Mercantile Rule. - Find the amount of the principal at the time of settlement.

Find the amount of each payment from the time it was made until the time of settlement.

From the amount of the principal subtract the sum of the amounts of the payments.

The following exercises are to be solved by this rule.

WRITTEN EXERCISES

430. 1. A note for $1200 given May 18, 1904, had the following partial payments indorsed on it: Oct. 15, 1904, $300; Mar. 10, 1905, $50. How much was due May 18, 1905, with interest at 5% ?

2. A note for $500, dated May 15, 1906, had these payments indorsed on it: July 10, 1906, $145; Oct. 16, 1906, $175. How much was due Jan. 1, 1906, interest at 6% ?

3. A note for $850, dated June 1, 1905, had the following payments indorsed on it: Oct. 1, 1905, $100; Feb. 1, 1906, $150; May 1, 1906, $75. How much was due May 16,

1906, with interest at 6% ?

4. A note for $175, dated June 20, 1906, had these indorsements: July 20, 1906, $75; Aug. 15, 1906, $25. How much was due Dec. 20, 1906, at 4% interest?

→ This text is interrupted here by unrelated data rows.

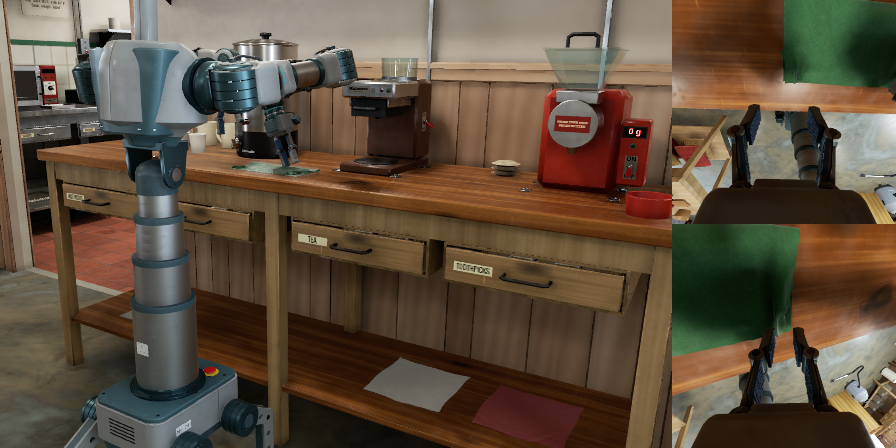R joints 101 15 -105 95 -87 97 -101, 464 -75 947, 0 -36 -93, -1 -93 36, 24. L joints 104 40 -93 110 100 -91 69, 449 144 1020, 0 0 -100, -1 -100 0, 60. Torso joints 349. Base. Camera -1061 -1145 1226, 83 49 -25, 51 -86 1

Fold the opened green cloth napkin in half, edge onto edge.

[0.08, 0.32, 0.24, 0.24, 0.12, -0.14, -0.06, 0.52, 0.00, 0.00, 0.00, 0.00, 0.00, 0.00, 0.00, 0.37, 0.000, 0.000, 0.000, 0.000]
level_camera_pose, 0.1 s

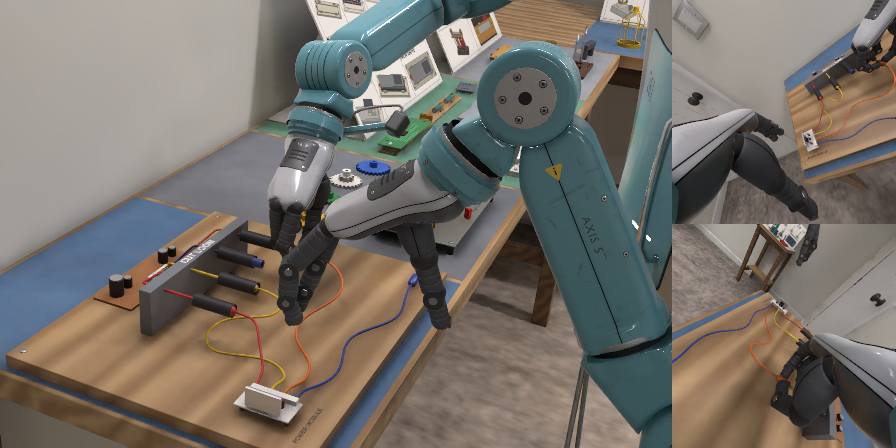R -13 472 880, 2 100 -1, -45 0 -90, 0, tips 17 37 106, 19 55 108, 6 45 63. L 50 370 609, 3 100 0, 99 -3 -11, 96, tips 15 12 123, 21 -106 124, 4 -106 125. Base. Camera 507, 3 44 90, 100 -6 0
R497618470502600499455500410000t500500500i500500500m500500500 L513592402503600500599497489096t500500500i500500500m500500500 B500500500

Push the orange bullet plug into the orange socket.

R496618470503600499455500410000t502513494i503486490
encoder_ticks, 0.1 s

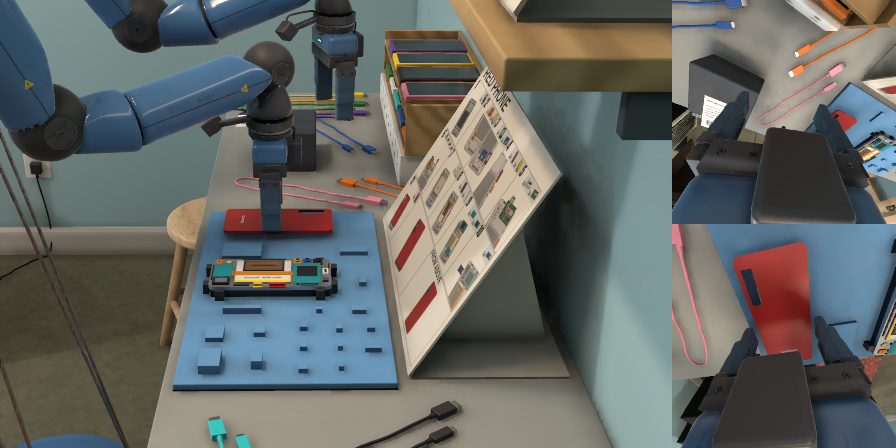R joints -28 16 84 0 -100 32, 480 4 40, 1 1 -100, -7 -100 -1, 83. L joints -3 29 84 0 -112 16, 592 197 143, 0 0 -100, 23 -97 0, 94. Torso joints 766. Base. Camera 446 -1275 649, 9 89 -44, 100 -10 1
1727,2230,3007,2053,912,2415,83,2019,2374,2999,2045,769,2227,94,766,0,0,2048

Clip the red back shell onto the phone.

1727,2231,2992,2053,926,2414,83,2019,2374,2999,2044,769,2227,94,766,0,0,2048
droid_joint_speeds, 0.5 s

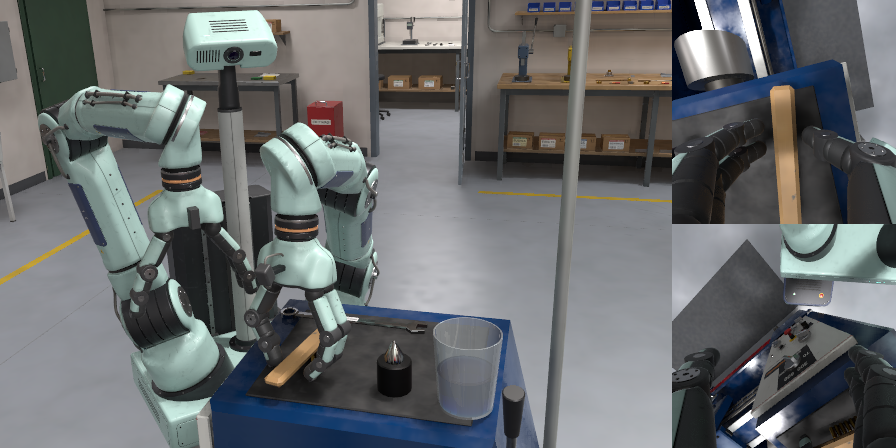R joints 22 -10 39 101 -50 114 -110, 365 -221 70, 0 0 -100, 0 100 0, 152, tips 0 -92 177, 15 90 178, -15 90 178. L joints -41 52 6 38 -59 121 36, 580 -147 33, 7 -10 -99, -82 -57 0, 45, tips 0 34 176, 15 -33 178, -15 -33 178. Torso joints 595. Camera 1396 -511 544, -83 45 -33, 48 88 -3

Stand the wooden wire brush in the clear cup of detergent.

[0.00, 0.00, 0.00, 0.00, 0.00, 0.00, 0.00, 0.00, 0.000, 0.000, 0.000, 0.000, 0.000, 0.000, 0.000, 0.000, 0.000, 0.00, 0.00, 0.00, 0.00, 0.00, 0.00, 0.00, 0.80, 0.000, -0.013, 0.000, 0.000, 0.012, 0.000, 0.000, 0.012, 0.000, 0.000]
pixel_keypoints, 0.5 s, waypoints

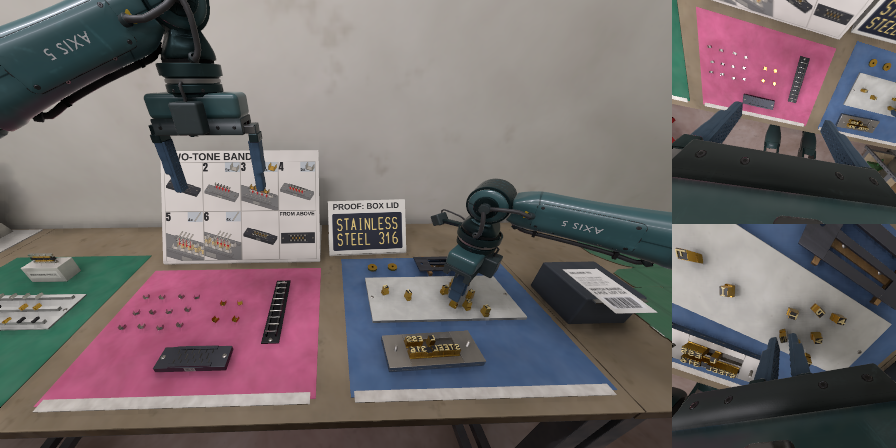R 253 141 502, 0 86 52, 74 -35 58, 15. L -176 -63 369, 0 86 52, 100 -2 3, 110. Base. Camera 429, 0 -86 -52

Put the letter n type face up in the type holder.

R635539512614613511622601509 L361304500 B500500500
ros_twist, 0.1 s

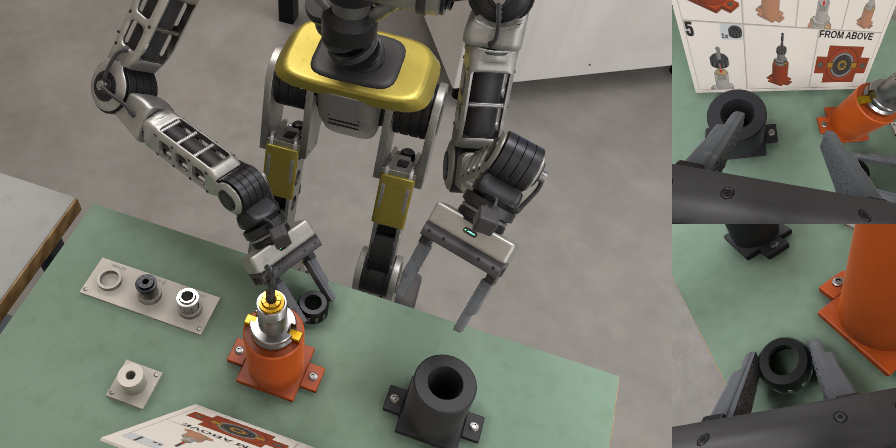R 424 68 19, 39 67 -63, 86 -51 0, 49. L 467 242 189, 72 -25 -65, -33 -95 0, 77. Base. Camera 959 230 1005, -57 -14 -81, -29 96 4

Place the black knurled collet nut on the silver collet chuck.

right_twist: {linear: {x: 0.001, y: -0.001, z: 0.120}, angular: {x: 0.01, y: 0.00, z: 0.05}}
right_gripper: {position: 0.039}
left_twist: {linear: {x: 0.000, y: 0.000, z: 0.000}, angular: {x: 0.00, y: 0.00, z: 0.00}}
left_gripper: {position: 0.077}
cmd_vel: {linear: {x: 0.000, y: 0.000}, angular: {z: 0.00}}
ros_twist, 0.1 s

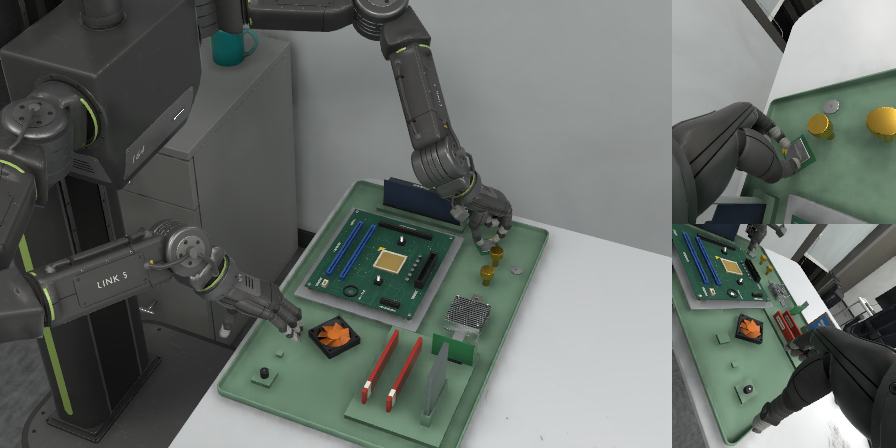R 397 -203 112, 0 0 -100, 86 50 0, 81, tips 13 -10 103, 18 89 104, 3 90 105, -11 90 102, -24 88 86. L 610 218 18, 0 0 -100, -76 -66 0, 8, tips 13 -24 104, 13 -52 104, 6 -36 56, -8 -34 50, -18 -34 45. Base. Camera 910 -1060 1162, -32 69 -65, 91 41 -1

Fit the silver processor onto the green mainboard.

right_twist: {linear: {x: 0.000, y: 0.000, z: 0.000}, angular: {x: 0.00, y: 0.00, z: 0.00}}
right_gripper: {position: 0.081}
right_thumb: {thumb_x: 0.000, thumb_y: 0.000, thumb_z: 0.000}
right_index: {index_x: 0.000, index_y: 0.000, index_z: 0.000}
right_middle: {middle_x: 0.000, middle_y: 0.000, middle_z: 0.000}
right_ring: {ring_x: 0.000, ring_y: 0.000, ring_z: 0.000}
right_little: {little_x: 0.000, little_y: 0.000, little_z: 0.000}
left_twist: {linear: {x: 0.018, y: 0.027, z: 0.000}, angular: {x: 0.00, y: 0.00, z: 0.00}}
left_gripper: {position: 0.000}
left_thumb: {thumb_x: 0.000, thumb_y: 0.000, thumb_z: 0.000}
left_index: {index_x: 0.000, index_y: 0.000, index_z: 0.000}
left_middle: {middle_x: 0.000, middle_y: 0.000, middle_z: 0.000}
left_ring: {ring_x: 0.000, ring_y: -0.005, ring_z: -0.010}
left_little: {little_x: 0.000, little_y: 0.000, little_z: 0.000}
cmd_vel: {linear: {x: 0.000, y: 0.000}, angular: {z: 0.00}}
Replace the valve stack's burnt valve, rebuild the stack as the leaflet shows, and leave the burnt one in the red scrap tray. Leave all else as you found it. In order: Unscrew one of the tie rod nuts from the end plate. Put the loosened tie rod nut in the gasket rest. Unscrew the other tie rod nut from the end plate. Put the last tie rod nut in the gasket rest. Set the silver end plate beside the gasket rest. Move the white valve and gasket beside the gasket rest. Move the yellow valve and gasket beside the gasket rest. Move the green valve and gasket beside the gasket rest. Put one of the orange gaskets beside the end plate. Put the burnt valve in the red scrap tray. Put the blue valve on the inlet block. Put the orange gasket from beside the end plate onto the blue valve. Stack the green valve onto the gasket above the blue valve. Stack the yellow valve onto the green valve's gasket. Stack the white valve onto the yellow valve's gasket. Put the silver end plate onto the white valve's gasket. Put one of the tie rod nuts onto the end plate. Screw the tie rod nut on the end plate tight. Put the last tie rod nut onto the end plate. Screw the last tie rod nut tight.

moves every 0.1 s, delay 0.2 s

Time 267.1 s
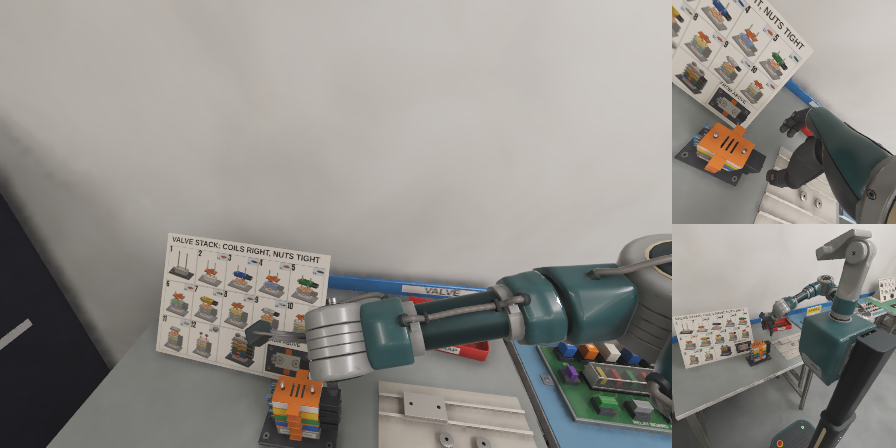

5. A note for $1600, dated Jan. 1, 1905, had the following payments indorsed on it: Mar. 2, 1905, $300; July 1, 1905, $25; Oct. 17, 1905, $80. With interest at 6%, how much was due Jan. 2, 1906?

Find also the amount due by the United States Rule.

THIRD PROG. AR.-17

BANKING

431. People do not usually carry much money about in their pockets or leave it in their houses or in their stores; they deposit it in banks for safe keeping.

If they intend to use the money soon, they place it in a bank of deposit, but if they do not expect to withdraw it for some time, it will be wiser to leave it in a savings bank, because the savings bank will pay interest upon small sums of money that are left for the interest term, which is commonly six months.

Banks of deposit do not usually pay interest on deposits unless the sums left with them are large.

432. The chief business of banks of deposit and discount, variously styled commercial banks, national banks, state banks, private banks, etc., is the receiving of deposits for safe keeping and the lending of money in various ways, as by buying notes at a discount. They also perform various financial services for business men and corporations.

433. National banks do business under the authority of national law. Besides the ordinary banking business, they issue demand notes, payable to bearer, called bank notes, or bank bills, which circulate as money.

434. A trust company is authorized under state law and is usually similar to a bank so far as loans and deposits are concerned, but it does other business peculiar to itself.

Trust companies, being restricted less than banks in regard to the kind of investments they may make, are usually able to pay interest on deposits. They do not issue bank notes.